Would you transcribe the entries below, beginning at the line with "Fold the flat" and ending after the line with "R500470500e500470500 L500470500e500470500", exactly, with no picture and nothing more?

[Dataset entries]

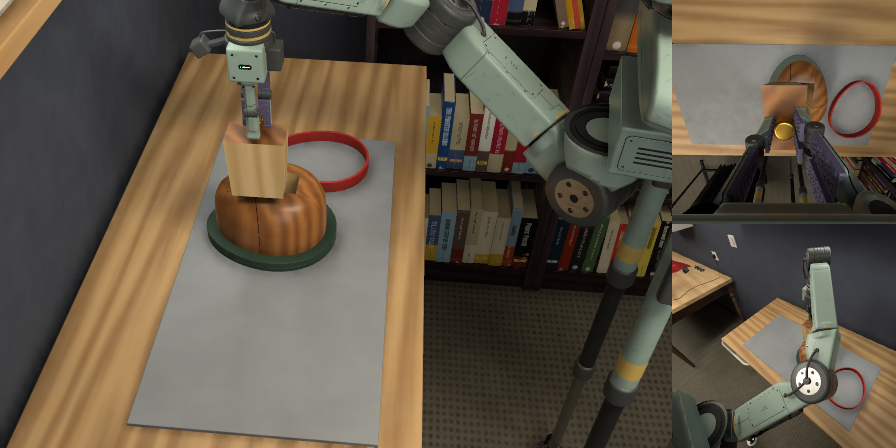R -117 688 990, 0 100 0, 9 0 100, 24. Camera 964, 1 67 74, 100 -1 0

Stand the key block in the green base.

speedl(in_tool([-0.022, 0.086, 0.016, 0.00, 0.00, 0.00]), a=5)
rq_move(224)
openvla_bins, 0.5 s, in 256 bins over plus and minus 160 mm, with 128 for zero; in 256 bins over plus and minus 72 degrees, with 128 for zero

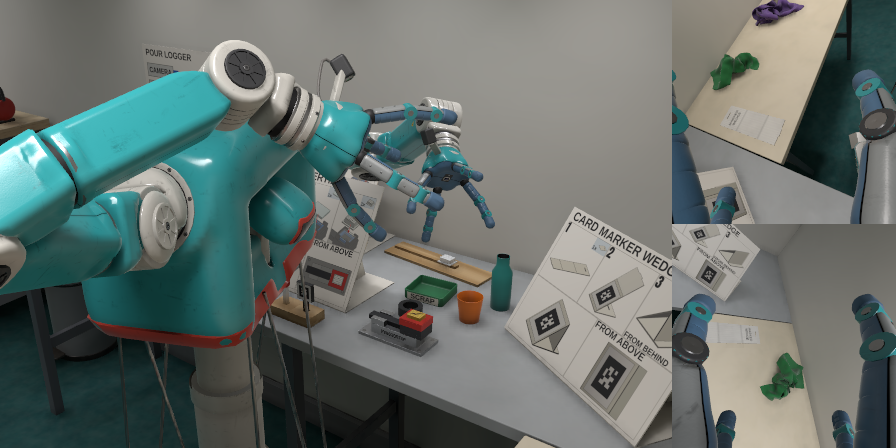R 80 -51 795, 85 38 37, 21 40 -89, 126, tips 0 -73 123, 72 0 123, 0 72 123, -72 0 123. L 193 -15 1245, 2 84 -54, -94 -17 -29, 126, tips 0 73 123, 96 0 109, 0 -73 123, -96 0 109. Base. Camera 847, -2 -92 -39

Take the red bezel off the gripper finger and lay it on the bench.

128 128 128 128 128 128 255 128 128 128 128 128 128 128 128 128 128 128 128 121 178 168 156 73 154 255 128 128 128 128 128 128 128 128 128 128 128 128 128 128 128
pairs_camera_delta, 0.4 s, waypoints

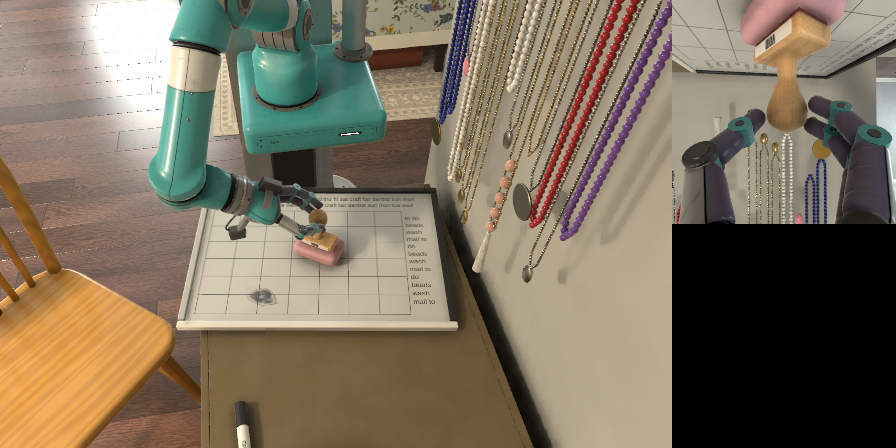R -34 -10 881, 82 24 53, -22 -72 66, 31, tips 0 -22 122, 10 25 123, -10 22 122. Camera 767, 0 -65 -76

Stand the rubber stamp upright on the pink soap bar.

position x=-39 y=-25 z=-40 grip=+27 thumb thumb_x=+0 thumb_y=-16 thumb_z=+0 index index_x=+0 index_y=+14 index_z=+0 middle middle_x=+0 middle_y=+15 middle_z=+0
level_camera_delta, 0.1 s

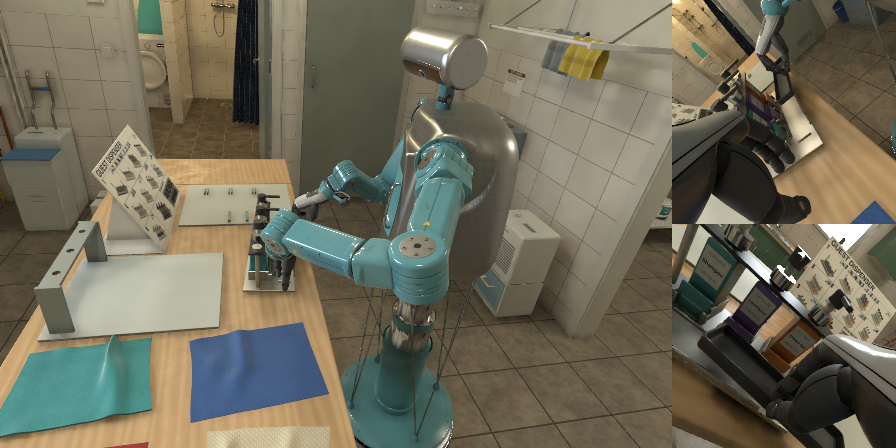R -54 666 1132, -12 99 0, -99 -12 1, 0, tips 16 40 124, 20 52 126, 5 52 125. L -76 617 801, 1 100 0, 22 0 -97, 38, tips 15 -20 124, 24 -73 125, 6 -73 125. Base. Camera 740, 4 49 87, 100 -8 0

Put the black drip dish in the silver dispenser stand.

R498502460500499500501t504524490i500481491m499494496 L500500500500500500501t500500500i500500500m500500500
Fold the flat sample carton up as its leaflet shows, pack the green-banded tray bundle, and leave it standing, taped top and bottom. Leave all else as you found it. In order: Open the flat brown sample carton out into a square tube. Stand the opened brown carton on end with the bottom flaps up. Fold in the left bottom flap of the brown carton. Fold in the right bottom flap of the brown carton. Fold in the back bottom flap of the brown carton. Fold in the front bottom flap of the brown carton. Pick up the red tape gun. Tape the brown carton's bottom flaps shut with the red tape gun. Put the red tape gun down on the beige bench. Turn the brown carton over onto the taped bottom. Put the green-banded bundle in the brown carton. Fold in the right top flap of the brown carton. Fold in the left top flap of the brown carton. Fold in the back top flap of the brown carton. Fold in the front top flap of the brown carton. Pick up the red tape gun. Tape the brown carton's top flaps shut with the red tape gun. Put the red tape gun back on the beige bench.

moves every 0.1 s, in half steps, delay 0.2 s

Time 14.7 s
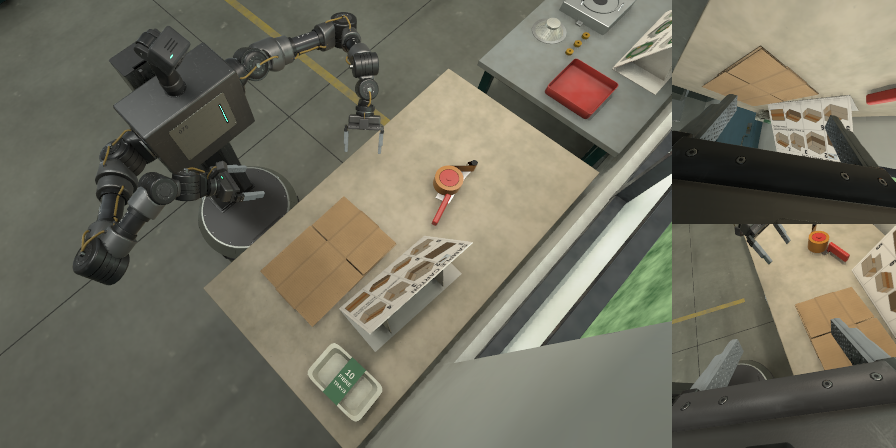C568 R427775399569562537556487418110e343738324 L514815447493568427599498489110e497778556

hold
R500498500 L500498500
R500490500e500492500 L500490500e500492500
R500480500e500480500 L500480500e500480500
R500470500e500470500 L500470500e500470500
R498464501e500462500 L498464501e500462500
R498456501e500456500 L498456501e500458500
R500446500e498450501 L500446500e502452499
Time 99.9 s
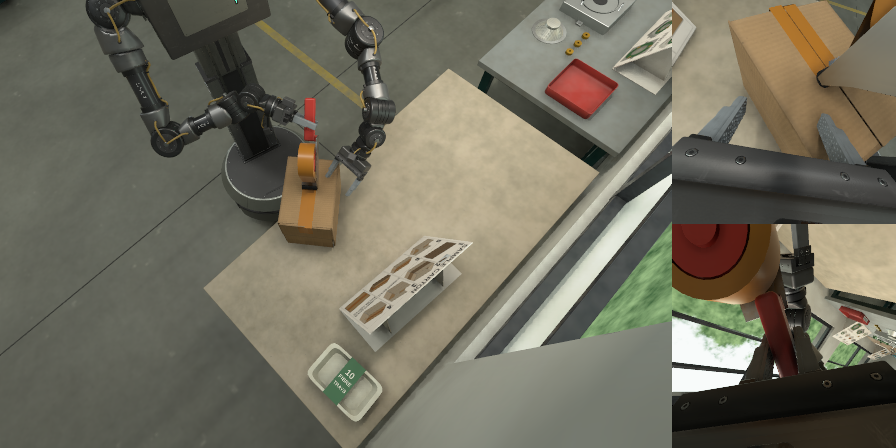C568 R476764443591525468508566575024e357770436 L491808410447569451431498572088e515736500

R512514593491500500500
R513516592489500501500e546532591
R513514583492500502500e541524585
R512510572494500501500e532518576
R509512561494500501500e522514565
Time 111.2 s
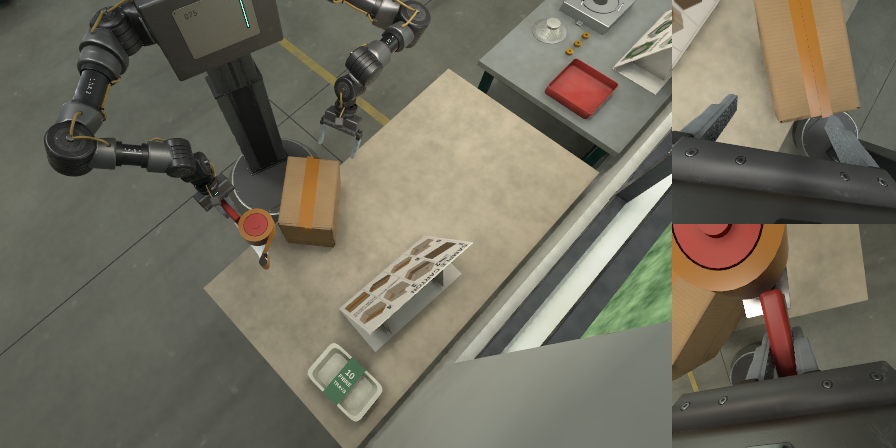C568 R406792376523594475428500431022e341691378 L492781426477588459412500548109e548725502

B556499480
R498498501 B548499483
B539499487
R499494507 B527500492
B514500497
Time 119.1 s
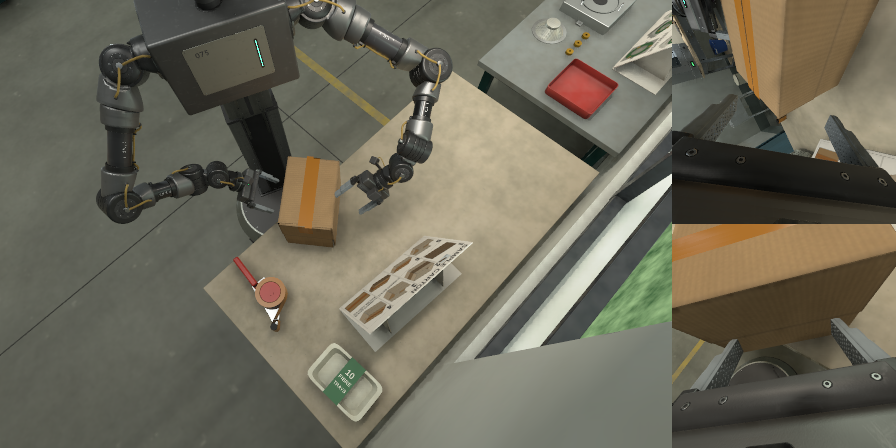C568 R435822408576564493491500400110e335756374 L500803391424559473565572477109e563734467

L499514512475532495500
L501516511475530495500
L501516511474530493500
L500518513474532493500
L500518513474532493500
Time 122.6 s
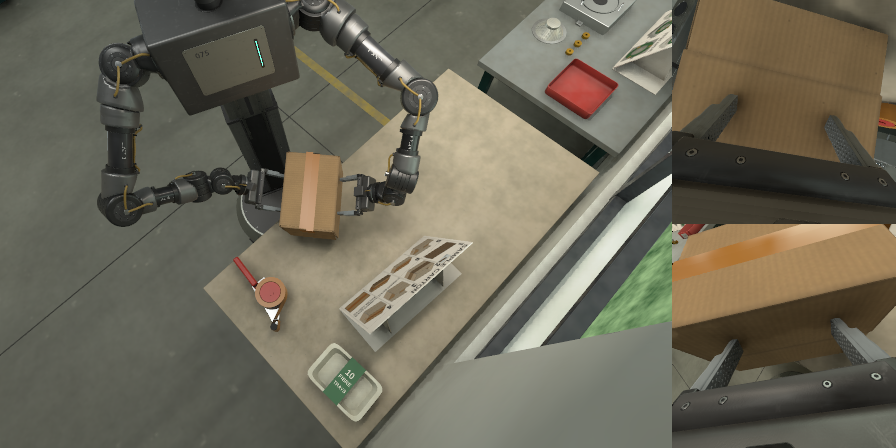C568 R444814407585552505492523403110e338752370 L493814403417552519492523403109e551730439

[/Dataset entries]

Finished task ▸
Fold the flat sample carton up as its leaflet shows, pack the green-banded tray bundle, and leave it standing, taped top and bottom. Leave all else as you found it. In order: Open the flat brown sample carton out into a square tube. Stand the opened brown carton on end with the bottom flaps up. Fold in the left bottom flap of the brown carton. Fold in the right bottom flap of the brown carton. Fold in the back bottom flap of the brown carton. Fold in the front bottom flap of the brown carton. Pick up the red tape gun. Tape the brown carton's bottom flaps shut with the red tape gun. Put the red tape gun down on the beige bench. Turn the brown carton over onto the taped bottom. Put the green-banded bundle in the brown carton. Fold in the right top flap of the brown carton. Fold in the left top flap of the brown carton. Fold in the back top flap of the brown carton. Fold in the front top flap of the brown carton. Pick up the red tape gun. Tape the brown carton's top flaps shut with the red tape gun. Put the red tape gun back on the beige bench.

moves every 0.1 s, in half steps, delay 0.2 s

Time 14.7 s
C568 R427775399569562537556487418110e343738324 L514815447493568427599498489110e497778556

hold
R500498500 L500498500
R500490500e500492500 L500490500e500492500
R500480500e500480500 L500480500e500480500
R500470500e500470500 L500470500e500470500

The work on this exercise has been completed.